Bedenken des Europäischen Parlaments
Die Herausforderungen für die europäische Weinbranche sind auch den Mitgliedern des Europäischen Parlaments nicht entgangen. Während der Ausschusssitzung äußerte Esther Herranz García , Abgeordnete der Volkspartei, Bedenken hinsichtlich der Zukunft geschützter Ursprungsbezeichnungen und geografischer Angaben. Diese Systeme, die die einzigartigen Merkmale von Weinen aus bestimmten Regionen schützen, sind zunehmend durch Marktungleichgewichte bedroht. Einige Regionen haben zu Notmaßnahmen wie der Destillation unverkaufter Weine gegriffen, um Überschüsse zu bewältigen. García betonte die Notwendigkeit verstärkter Anbaugenehmigungen und marktwirtschaftlicher Lösungen, die es den Erzeugern ermöglichen, trotz sinkender Nachfrage rentabel zu wirtschaften.
Die Präsidentin der Landwirtschaftskommission, Carmen Crespo Díaz , teilte diese Bedenken und betonte die entscheidende Rolle der Weinberge in den Trockengebieten Europas. Weinberge tragen nicht nur zur Eindämmung der Wüstenbildung bei, sondern dienen auch als natürliche Kohlendioxidsenken und leisten somit einen wichtigen Beitrag zum Kampf gegen den Klimawandel. Díaz plädierte für eine stärkere Unterstützung zum Schutz der Weinberge, die sowohl für die regionale Wirtschaft als auch für die übergeordneten Umweltziele des Europäischen Green Deals von zentraler Bedeutung sind.
Steigende Kosten für Produzenten
Eines der dringlichsten Themen der Sitzung waren die explodierenden Produktionskosten. Die PSOE-Europaabgeordnete Cristina Maestre warnte, dass die Produktions- und Vertriebskosten im Weinsektor ein untragbares Niveau erreichen, insbesondere jetzt, da die Weinlese beginnt. Sie betonte, dass viele Winzer derzeit unter ihren Produktionskosten verkaufen und damit die finanzielle Stabilität des Sektors gefährden. Maestre forderte ein Eingreifen der EU, um Verluste beim Verkauf zu verhindern und faire Marktpreise für die Erzeuger in ganz Europa zu gewährleisten.
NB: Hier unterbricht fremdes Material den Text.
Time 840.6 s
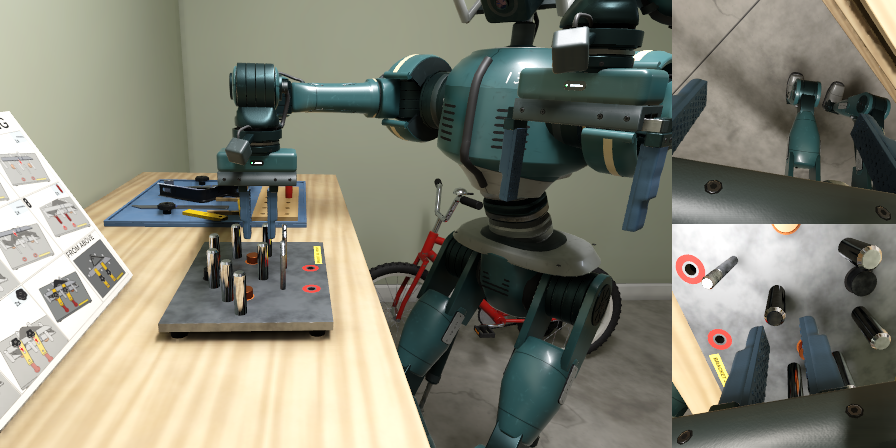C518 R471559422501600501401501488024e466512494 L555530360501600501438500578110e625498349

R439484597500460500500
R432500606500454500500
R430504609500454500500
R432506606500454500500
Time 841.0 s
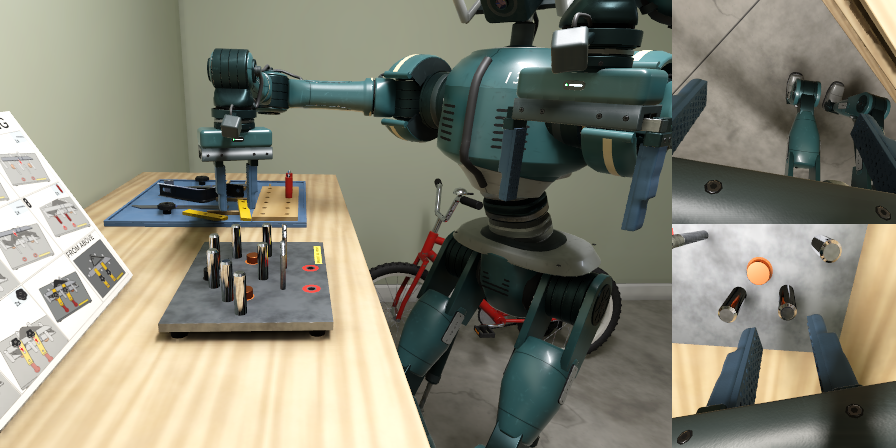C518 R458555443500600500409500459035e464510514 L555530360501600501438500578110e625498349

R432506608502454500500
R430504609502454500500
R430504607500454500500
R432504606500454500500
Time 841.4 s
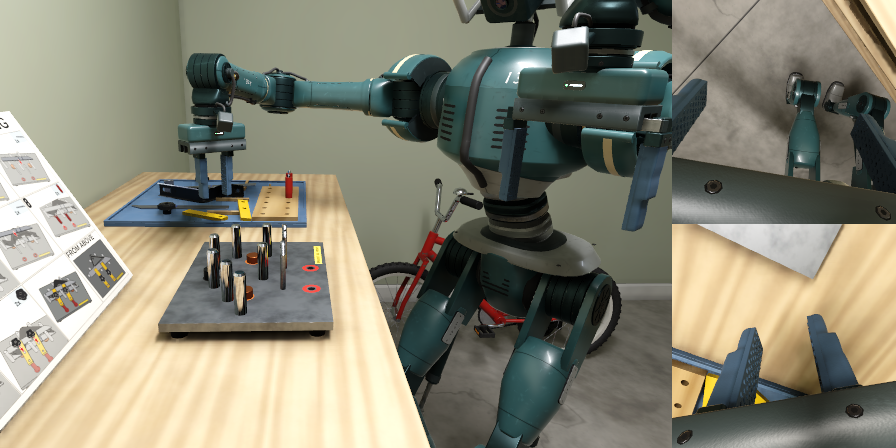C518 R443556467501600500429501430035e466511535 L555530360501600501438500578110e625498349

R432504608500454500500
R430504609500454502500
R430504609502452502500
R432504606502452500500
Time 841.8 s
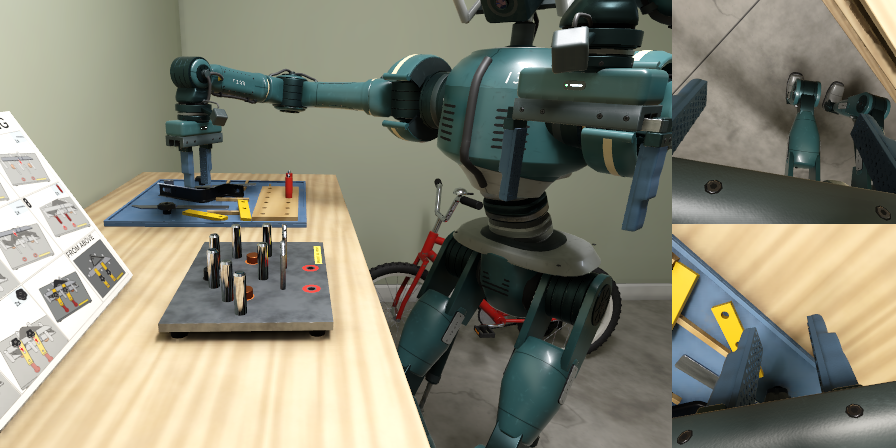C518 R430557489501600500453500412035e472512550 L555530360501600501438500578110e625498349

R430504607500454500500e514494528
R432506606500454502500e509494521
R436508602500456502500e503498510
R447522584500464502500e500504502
Nächste Schritte: Hochrangige Arbeitsgruppe zur Weinpolitik
Diese Diskussion diente als Vorbereitung auf ein hochrangiges Treffen zur Weinpolitik, das nächste Woche stattfinden wird. Die von EU-Agrarkommissar Janusz Wojciechowski Anfang des Jahres angekündigte Gruppe wird sich mit den unmittelbaren und langfristigen Herausforderungen des europäischen Weinsektors befassen. Mit Fokus auf Nachhaltigkeit, Marktstabilität und Erzeugerförderung dürfte die Gruppe in den kommenden Jahren eine zentrale Rolle bei der Gestaltung der EU-Weinpolitik spielen.
Da der europäische Weinsektor mit den kombinierten Belastungen durch sich ändernde Verbrauchertrends, den Klimawandel und die globale wirtschaftliche Instabilität zu kämpfen hat, werden die Lösungen, die von politischen Entscheidungsträgern und Branchenführern in den kommenden Monaten entwickelt werden, entscheidend für die Sicherung der Zukunft dieser historisch wichtigen Branche sein.